The translation to the formal version goes from "if a theory T has a short proof that any proof of T's inconsistency must be long, then T is inconsistent" to "if T proves in n symbols that 'T can't prove a falsehood in f(n) symbols", then T is inconsistent.'"

But inconsistency is not the same as proving a falsehood. Assuming that PA is consistent, the theory PA+~Con(PA) is consistent, since PA cannot prove its own consistency, but this consistent theory proves the false theorem ~ConPA.

Also, there exists no truth predicate Tru(n) within any consistent extension of PA--otherwise, we could formulate a liar paradox. Hence the notion of a "falsehood" is not expressible in our formal system.

In the proof, we define a program R which enumerates the theorems of the theory T that can be proved with g(n) symbols or less. Such a program must describe the formal system T to utilize its axioms and rules of inference. Assume that T is describable using t symbols. Then the program R requires log g(n) bits to describe the halting condition and t bits to describe T, so we can write the program R using around log g(n) + t bits.

This means that when R is searching for proofs about its behavior of length less than g(n), some of the g(n) symbols will have to describe R itself using log g(n) + t bits. This means that if R does not find a proof, it has only established that there is no proof in T that R halts or not of g(n) - (log g(n) + t) symbols. There may well exist a proof in T that R halts or not of g(n) symbols.

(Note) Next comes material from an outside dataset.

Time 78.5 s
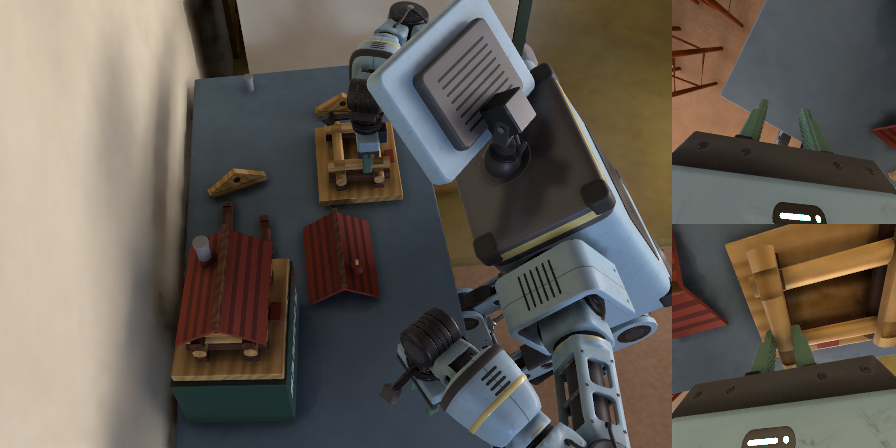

Now T is supposed to prove in n symbols that "T can't prove a falsehood in f(n) symbols," but n << g(n) and exp g(n) << f(n). This implies that log f(n) >> n, which means that n symbols do not suffice to describe a number of size f(n). Thus it is impossible to prove that "T can't prove a falsehood in f(n) symbols" using n, or slightly more than n, symbols.

By "proving a falsehood" I meant proving that 0=1. That's how people usually formalize something like Con(PA).